Box plot is one of the more common graphs in statistics. This article will describe how to simply compare the average of two or more groups and add significance markers.
Generally, according to the value of the significance p-value, it is divided into four categories:
0.01≤p<0.05, *
0.001≤p<0.01, **
0.0001≤p<0.001, ***
p<0.0001, ****
1: Create data and draw a box plot.
library(ggplot2)
ggplot(iris, aes(x=Species, y=Sepal.Length))+geom_boxplot()
2: Manually add a significant mark.
library(ggplot2)
### Set the position of the four points of the horizontal line
df2 <- data.frame(a = c(2,2,3,3), b = c(8,8.1,8.1,8))
ggplot(iris, aes(x=Species, y=Sepal.Length))+
geom_boxplot()+
### Draw a line according to the set position
geom_line(data = df2, aes(x = a, y = b)) +
### Add distinctive mark information
annotate("text", x = 2.5, y = 8.2, label = "***", size = 8)

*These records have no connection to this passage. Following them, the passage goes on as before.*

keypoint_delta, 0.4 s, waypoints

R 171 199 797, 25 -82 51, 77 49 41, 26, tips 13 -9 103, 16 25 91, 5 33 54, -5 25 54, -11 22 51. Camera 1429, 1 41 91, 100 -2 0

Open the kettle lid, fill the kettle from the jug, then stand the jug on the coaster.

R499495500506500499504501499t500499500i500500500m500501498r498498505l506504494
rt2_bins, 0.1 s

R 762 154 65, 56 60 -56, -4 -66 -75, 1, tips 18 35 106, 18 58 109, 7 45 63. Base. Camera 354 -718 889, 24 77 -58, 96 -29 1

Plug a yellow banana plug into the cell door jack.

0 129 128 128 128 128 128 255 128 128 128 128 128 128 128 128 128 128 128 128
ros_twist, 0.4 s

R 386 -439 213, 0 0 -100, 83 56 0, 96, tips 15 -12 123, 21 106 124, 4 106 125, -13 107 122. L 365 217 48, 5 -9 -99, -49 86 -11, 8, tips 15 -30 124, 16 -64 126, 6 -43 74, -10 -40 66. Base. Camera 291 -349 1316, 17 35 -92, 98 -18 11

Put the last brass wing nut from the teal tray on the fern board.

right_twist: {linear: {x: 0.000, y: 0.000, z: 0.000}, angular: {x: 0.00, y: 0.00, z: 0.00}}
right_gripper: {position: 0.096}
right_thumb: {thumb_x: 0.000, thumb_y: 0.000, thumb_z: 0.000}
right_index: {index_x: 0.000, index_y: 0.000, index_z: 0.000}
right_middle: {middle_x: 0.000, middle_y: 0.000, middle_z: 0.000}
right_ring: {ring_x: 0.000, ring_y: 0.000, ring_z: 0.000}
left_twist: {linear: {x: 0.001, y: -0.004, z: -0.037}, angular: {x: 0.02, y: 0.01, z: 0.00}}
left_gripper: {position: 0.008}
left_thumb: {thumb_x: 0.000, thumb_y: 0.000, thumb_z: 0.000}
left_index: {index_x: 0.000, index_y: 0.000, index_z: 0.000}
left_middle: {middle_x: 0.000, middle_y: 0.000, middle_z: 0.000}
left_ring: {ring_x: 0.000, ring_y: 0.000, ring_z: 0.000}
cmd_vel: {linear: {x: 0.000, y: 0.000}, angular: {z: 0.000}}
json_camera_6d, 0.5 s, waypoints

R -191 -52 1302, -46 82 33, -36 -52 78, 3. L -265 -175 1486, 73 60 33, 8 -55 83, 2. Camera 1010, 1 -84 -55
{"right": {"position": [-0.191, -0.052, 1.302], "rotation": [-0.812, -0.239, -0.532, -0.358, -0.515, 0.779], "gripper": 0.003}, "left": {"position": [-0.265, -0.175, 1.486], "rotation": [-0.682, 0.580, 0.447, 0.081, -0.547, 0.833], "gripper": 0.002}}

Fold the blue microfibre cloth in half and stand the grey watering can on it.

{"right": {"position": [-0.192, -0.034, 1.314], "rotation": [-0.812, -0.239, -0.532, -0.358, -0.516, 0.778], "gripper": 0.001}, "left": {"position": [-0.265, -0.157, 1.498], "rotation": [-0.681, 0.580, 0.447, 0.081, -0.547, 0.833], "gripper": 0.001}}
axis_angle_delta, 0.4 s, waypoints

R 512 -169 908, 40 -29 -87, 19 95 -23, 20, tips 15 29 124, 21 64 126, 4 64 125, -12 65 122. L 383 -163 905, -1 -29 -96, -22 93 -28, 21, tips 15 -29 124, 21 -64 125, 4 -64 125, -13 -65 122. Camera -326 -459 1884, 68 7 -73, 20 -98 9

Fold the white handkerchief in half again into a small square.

The disadvantage of this method is that when adding saliency manually, it is necessary to confirm the size of the saliency P value.
1: Download and install the ggsignif package.
install.packages("ggsignif")
2: Create data and draw box plots.
library(ggplot2)
library(ggsignif)
ggplot(iris, aes(x=Species, y=Sepal.Length)) +
geom_boxplot()
3: Use the ggsignif R package to add a significant mark.
library(ggplot2)
library(ggsignif)
ggplot(iris, aes(x=Species, y=Sepal.Length)) +
geom_boxplot() +
### Add column information for pairwise comparison
geom_signif(comparisons = list(c("versicolor", "virginica")),
### P value<0.05, then display
map_signif_level=TRUE)
1: Download and install the ggpubr package.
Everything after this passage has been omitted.